Meeting of the Parliament 19 February 2025
On 4 July last year, a new Labour United Kingdom Government was elected on a manifesto commitment to “reset” relations with the devolved Governments. Few could fail to welcome that ambition and the chance to turn the page on the disastrous legacy of the previous Conservative Government.
Brexit delivered a double blow to Scotland. First, we were taken out of Europe against the wishes of the majority of Scottish voters, and then, Brexit was used to justify the systematic undermining of the powers of this Parliament—a Parliament for which the people of Scotland voted in a decisive referendum result a quarter of a century ago. Most significantly, that undermining came in the form of the United Kingdom Internal Market Act 2020.
I will briefly remind the Parliament of what the internal market act does. It was passed without the consent of the Scottish Parliament or of any devolved legislature. It introduces far-reaching and unpredictable new constraints on the powers of the Scottish Parliament. It provides UK ministers with an open-ended power effectively to nullify laws that are passed in this chamber. It enables UK ministers effectively to unilaterally alter the competence of the Scottish Parliament and Scottish ministers by allowing currently excluded matters to be caught by what are called “market access principles”.
In that last respect, I will set out the threat. It is a clear possibility, at the very least, that the next UK Government will be a right-wing Administration that is hostile to the national health service funding model. Just this month, the Labour Secretary of State for Health and Social Care said:
“Nigel Farage would introduce an insurance model and charge patients to use the NHS.”

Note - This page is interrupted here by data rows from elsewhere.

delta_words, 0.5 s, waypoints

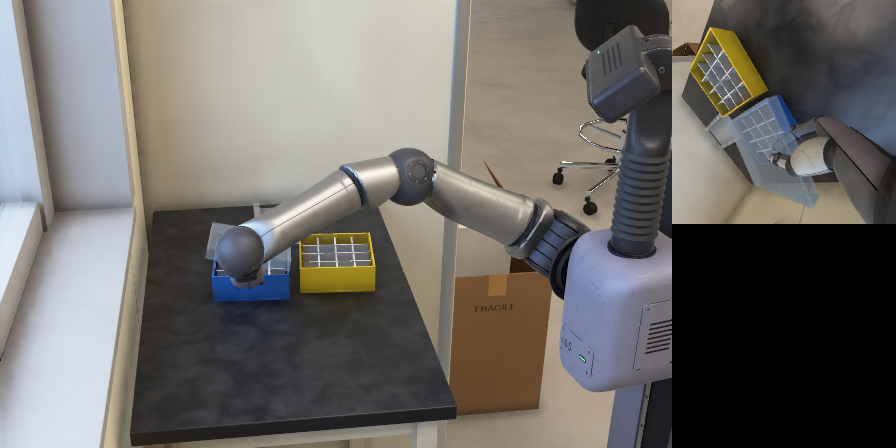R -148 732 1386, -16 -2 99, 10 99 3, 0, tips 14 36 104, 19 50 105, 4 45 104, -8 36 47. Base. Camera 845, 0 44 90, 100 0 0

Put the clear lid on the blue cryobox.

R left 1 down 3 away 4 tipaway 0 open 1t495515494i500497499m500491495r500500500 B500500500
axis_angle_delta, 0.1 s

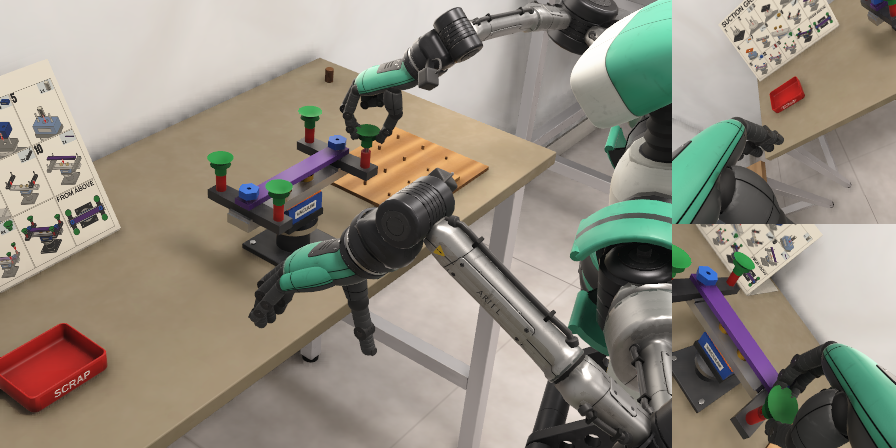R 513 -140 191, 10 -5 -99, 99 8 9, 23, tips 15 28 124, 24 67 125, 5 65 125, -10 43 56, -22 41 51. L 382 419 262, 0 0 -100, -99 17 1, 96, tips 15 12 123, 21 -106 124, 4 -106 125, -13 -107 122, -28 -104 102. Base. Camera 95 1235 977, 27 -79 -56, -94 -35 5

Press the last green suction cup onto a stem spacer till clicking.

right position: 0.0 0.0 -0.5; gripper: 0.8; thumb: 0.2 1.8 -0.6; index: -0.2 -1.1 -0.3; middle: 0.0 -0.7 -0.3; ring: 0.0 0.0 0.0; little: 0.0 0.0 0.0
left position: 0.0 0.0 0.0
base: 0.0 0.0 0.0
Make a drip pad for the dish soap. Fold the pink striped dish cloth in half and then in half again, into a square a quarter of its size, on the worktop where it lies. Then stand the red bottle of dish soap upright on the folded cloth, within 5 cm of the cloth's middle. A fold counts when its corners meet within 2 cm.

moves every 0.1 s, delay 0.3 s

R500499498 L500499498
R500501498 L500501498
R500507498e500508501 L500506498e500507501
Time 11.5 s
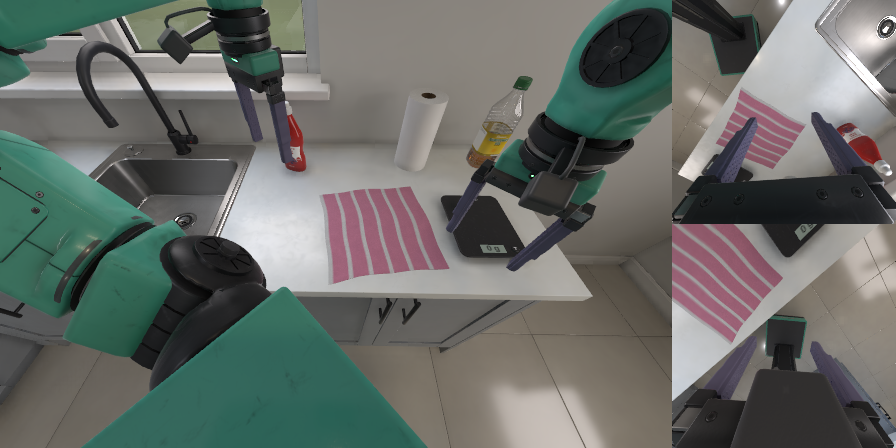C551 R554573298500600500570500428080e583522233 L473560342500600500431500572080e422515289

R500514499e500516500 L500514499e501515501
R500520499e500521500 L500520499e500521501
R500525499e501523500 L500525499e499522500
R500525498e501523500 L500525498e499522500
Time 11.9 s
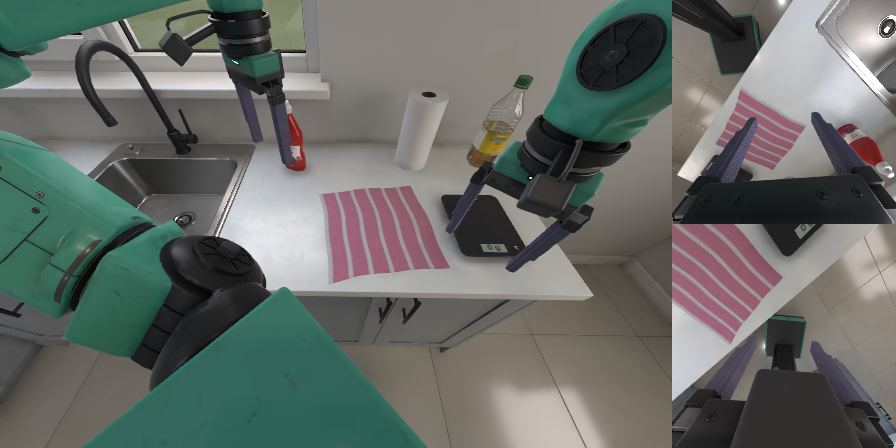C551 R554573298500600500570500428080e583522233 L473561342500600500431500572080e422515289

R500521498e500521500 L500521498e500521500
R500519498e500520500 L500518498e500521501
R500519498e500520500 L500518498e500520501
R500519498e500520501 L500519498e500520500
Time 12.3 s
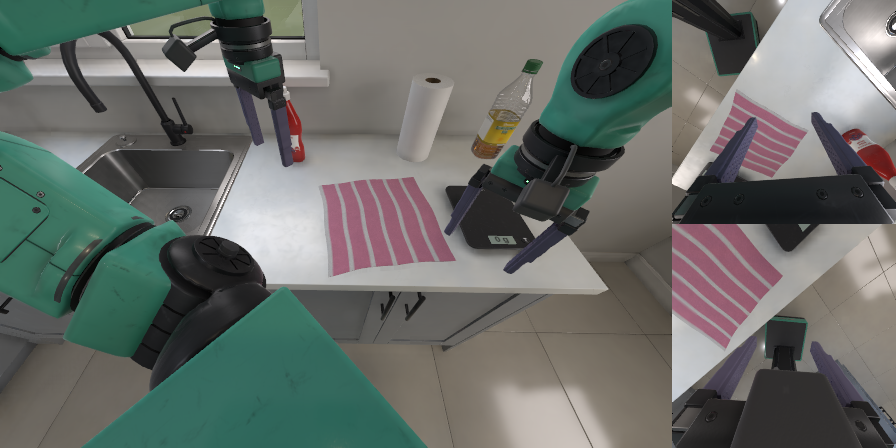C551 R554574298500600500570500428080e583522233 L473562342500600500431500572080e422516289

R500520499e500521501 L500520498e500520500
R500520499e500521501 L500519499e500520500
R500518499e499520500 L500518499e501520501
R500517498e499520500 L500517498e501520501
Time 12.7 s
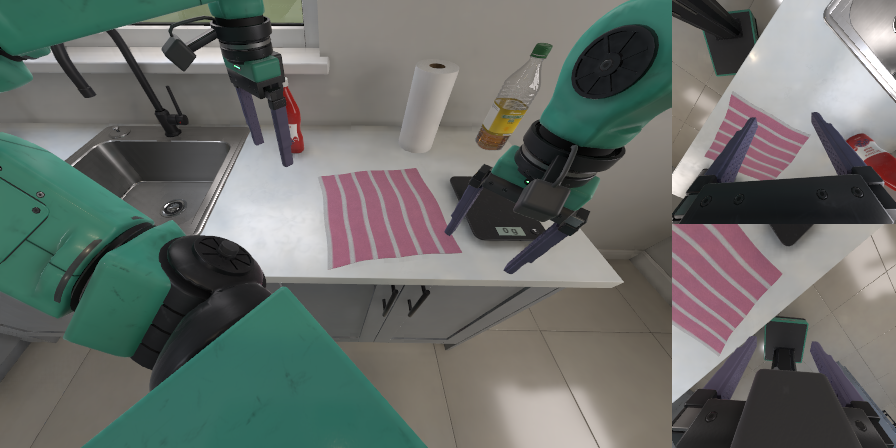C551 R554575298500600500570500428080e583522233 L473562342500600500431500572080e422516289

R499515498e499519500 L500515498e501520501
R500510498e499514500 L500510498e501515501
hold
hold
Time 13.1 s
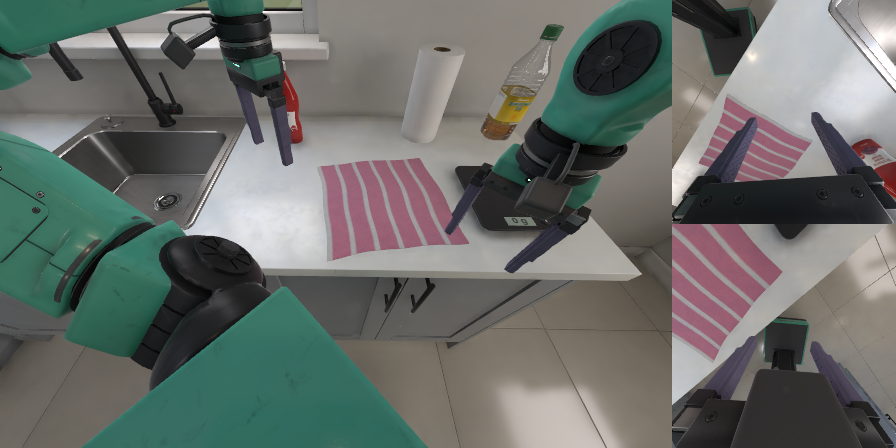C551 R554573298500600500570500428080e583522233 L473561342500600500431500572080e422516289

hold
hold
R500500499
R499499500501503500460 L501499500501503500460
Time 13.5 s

The UK Labour Government itself believes, therefore, that the threat is there to the English NHS.
That is where the internal market act becomes dangerous for Scotland. Schedule 2 to the act allows a UK minister, at the stroke of a pen, to bring
“healthcare services provided in hospitals”
and
“other healthcare facilities”
in Scotland within “market access principles”. In other words, if healthcare services in England are opened up to much greater private provision, we in this Parliament could be powerless to stop that same process here. The act, therefore, is like a ticking time bomb under Scotland’s NHS—one that could be detonated at any time by an ideological right-wing Government at Westminster—and that threat needs to be removed.
The internal market act must be repealed. The previous UK Government insisted that the act was necessary to protect internal UK trade, and that it merely replaced the market rules that we had when we were in the European Union. That is not true. In place of broad legal principles of mutual recognition and non-discrimination, balanced by proportionality and subsidiarity tests, and sensible derogations for important policy outcomes such as public health and environmental protection, the act introduces rigid statutory requirements that apply automatically and in nearly all cases. It is flatly untrue that the IMA is necessary to protect intra-UK trade. It is perfectly possible to create a balanced, proportionate and rules-based system of regulatory co-operation, if there is good will and political imagination on all sides. That is what we have been trying to achieve through positive engagement with the other Governments of the UK in the development of common frameworks.
It is not just the Scottish Government that is clear that the act must go. The former Welsh First Minister Mark Drakeford described the act correctly as a “smash and grab” on devolution. Less than 18 months ago, the Labour Party in Scotland was clear about the threat that the IMA poses, when it backed a motion calling for its repeal. I hope that we will hear from Neil Bibby later in the debate, but during the debate of 3 October 2023, he said:
“the Conservatives passed the UK Internal Market Act 2020 even though the Scottish Parliament and the Welsh Senedd withheld consent. Members will recall that my party—the Labour Party—voted against that legislation here in Scotland and in Wales. We also opposed it at Westminster—that makes it all three Parliaments—because of the implications for devolution and concern about the market access principles.” —[Official Report, 3 October 2023; c 32.]
The Scottish Labour Party’s assessment of the act’s impact on devolution is just as correct today as it was in October 2023. The risk that the act poses to the Parliament and to policy innovation is felt across Scotland. Organisations from NFU Scotland to Alcohol Focus Scotland have made the risks plain. Just last month, Scottish Environment LINK called the act “entirely unfit for purpose” and said that it
“works directly against the principles of devolution”.
It warned of
“years of inertia, delay and uncertainty”
if the act’s impact on devolution is not addressed.
Against that background, last month, the UK Government announced a statutory review of the act. Despite the profound damage that it does to the powers of the Parliament, there was no substantive engagement with the devolved Governments or devolved legislatures on the scope and terms of reference of the review. The preferred option of both the Scottish and Welsh Governments, which is for repeal and replacement with a fairer, more transparent, and actually workable system of regulatory co-operation, has been unilaterally ruled out. As matters stand, we still face the prospect of laws that are passed in the Parliament being nullified at the stroke of a pen in Whitehall by whatever Administration is in power.